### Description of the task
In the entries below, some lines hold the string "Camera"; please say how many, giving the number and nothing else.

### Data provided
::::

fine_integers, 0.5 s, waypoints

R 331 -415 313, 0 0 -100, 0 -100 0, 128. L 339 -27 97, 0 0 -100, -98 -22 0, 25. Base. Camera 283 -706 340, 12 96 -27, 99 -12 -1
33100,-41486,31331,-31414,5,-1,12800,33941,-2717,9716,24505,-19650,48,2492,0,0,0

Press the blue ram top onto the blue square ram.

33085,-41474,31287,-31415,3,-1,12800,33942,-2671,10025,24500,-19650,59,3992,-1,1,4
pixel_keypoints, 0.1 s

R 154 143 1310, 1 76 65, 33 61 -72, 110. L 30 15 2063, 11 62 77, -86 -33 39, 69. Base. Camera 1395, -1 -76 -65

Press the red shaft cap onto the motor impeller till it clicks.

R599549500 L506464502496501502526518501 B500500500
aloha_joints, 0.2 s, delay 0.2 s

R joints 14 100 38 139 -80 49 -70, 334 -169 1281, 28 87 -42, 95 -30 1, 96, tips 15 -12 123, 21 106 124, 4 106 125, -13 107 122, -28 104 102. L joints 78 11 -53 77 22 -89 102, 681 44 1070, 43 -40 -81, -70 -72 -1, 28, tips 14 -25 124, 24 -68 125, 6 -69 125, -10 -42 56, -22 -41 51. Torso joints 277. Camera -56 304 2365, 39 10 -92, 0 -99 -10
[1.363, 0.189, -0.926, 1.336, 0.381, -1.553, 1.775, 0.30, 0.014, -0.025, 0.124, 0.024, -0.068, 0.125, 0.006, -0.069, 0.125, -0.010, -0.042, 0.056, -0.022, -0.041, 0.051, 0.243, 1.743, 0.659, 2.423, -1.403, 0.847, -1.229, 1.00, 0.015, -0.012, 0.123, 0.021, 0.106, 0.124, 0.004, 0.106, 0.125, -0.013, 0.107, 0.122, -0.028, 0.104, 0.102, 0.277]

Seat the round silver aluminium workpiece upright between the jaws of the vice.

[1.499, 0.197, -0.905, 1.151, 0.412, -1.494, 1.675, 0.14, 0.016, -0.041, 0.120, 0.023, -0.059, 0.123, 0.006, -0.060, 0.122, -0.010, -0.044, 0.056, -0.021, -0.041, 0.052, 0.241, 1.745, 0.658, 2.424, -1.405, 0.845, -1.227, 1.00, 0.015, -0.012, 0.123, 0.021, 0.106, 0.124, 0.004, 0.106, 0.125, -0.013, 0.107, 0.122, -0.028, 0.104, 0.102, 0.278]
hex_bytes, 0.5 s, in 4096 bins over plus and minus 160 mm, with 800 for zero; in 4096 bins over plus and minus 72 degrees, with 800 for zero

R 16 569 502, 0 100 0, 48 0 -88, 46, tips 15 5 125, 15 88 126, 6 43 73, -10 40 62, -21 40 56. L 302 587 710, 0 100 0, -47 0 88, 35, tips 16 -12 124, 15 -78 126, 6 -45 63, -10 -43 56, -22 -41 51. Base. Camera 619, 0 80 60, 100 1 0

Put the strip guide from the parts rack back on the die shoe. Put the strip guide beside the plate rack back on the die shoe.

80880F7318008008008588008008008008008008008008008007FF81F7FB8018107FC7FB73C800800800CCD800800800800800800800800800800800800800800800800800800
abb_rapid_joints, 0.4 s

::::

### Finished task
4